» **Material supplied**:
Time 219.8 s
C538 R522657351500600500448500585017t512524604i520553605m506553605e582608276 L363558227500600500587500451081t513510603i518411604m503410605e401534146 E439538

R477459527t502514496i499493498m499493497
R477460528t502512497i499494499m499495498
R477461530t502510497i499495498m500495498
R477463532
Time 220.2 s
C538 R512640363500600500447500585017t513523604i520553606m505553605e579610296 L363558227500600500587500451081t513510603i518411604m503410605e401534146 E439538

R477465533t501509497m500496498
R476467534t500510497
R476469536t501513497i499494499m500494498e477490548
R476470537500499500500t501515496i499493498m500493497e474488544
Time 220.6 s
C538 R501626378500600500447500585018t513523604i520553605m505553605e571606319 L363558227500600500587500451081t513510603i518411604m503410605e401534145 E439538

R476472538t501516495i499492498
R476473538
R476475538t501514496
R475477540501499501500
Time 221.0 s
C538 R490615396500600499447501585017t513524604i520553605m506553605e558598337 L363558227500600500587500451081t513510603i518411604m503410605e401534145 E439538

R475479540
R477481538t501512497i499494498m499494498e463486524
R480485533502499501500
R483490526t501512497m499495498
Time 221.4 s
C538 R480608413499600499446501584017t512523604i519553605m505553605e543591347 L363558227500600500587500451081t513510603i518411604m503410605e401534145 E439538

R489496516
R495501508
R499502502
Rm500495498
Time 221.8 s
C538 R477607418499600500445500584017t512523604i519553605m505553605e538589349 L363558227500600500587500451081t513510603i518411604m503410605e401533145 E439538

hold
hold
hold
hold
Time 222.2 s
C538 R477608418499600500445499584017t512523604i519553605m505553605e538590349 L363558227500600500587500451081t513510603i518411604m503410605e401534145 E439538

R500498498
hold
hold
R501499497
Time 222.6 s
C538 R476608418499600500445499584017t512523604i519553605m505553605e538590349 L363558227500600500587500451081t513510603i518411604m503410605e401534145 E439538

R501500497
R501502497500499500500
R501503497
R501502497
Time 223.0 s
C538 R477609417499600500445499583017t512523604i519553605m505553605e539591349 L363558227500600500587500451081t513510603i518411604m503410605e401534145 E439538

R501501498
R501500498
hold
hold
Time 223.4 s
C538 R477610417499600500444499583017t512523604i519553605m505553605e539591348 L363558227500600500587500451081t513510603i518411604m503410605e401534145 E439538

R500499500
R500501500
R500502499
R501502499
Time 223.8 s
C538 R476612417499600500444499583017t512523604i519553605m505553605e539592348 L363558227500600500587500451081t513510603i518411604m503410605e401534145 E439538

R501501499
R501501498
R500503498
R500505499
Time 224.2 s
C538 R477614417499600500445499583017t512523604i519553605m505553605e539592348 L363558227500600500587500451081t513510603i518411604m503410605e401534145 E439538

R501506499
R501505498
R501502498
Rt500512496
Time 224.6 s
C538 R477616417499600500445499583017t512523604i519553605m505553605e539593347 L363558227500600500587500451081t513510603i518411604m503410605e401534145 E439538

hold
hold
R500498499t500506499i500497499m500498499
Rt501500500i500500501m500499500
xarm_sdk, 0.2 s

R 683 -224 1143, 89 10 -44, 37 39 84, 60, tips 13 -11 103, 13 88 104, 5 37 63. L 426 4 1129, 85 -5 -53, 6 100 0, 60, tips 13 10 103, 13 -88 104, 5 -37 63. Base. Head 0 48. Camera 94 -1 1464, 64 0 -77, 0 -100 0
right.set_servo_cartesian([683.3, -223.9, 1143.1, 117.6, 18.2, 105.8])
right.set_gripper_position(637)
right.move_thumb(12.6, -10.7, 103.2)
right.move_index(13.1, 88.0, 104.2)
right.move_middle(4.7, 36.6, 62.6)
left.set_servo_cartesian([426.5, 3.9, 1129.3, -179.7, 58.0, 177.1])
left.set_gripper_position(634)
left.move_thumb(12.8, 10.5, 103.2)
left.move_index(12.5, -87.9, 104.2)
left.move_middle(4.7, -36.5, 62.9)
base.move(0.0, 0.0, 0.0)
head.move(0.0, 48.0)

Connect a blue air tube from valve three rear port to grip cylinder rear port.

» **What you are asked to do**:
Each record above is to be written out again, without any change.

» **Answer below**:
Time 219.8 s
C538 R522657351500600500448500585017t512524604i520553605m506553605e582608276 L363558227500600500587500451081t513510603i518411604m503410605e401534146 E439538

R477459527t502514496i499493498m499493497
R477460528t502512497i499494499m499495498
R477461530t502510497i499495498m500495498
R477463532
Time 220.2 s
C538 R512640363500600500447500585017t513523604i520553606m505553605e579610296 L363558227500600500587500451081t513510603i518411604m503410605e401534146 E439538

R477465533t501509497m500496498
R476467534t500510497
R476469536t501513497i499494499m500494498e477490548
R476470537500499500500t501515496i499493498m500493497e474488544
Time 220.6 s
C538 R501626378500600500447500585018t513523604i520553605m505553605e571606319 L363558227500600500587500451081t513510603i518411604m503410605e401534145 E439538

R476472538t501516495i499492498
R476473538
R476475538t501514496
R475477540501499501500
Time 221.0 s
C538 R490615396500600499447501585017t513524604i520553605m506553605e558598337 L363558227500600500587500451081t513510603i518411604m503410605e401534145 E439538

R475479540
R477481538t501512497i499494498m499494498e463486524
R480485533502499501500
R483490526t501512497m499495498
Time 221.4 s
C538 R480608413499600499446501584017t512523604i519553605m505553605e543591347 L363558227500600500587500451081t513510603i518411604m503410605e401534145 E439538

R489496516
R495501508
R499502502
Rm500495498
Time 221.8 s
C538 R477607418499600500445500584017t512523604i519553605m505553605e538589349 L363558227500600500587500451081t513510603i518411604m503410605e401533145 E439538

hold
hold
hold
hold
Time 222.2 s
C538 R477608418499600500445499584017t512523604i519553605m505553605e538590349 L363558227500600500587500451081t513510603i518411604m503410605e401534145 E439538

R500498498
hold
hold
R501499497
Time 222.6 s
C538 R476608418499600500445499584017t512523604i519553605m505553605e538590349 L363558227500600500587500451081t513510603i518411604m503410605e401534145 E439538

R501500497
R501502497500499500500
R501503497
R501502497
Time 223.0 s
C538 R477609417499600500445499583017t512523604i519553605m505553605e539591349 L363558227500600500587500451081t513510603i518411604m503410605e401534145 E439538

R501501498
R501500498
hold
hold
Time 223.4 s
C538 R477610417499600500444499583017t512523604i519553605m505553605e539591348 L363558227500600500587500451081t513510603i518411604m503410605e401534145 E439538

R500499500
R500501500
R500502499
R501502499
Time 223.8 s
C538 R476612417499600500444499583017t512523604i519553605m505553605e539592348 L363558227500600500587500451081t513510603i518411604m503410605e401534145 E439538

R501501499
R501501498
R500503498
R500505499
Time 224.2 s
C538 R477614417499600500445499583017t512523604i519553605m505553605e539592348 L363558227500600500587500451081t513510603i518411604m503410605e401534145 E439538

R501506499
R501505498
R501502498
Rt500512496
Time 224.6 s
C538 R477616417499600500445499583017t512523604i519553605m505553605e539593347 L363558227500600500587500451081t513510603i518411604m503410605e401534145 E439538

hold
hold
R500498499t500506499i500497499m500498499
Rt501500500i500500501m500499500
xarm_sdk, 0.2 s

R 683 -224 1143, 89 10 -44, 37 39 84, 60, tips 13 -11 103, 13 88 104, 5 37 63. L 426 4 1129, 85 -5 -53, 6 100 0, 60, tips 13 10 103, 13 -88 104, 5 -37 63. Base. Head 0 48. Camera 94 -1 1464, 64 0 -77, 0 -100 0
right.set_servo_cartesian([683.3, -223.9, 1143.1, 117.6, 18.2, 105.8])
right.set_gripper_position(637)
right.move_thumb(12.6, -10.7, 103.2)
right.move_index(13.1, 88.0, 104.2)
right.move_middle(4.7, 36.6, 62.6)
left.set_servo_cartesian([426.5, 3.9, 1129.3, -179.7, 58.0, 177.1])
left.set_gripper_position(634)
left.move_thumb(12.8, 10.5, 103.2)
left.move_index(12.5, -87.9, 104.2)
left.move_middle(4.7, -36.5, 62.9)
base.move(0.0, 0.0, 0.0)
head.move(0.0, 48.0)

Connect a blue air tube from valve three rear port to grip cylinder rear port.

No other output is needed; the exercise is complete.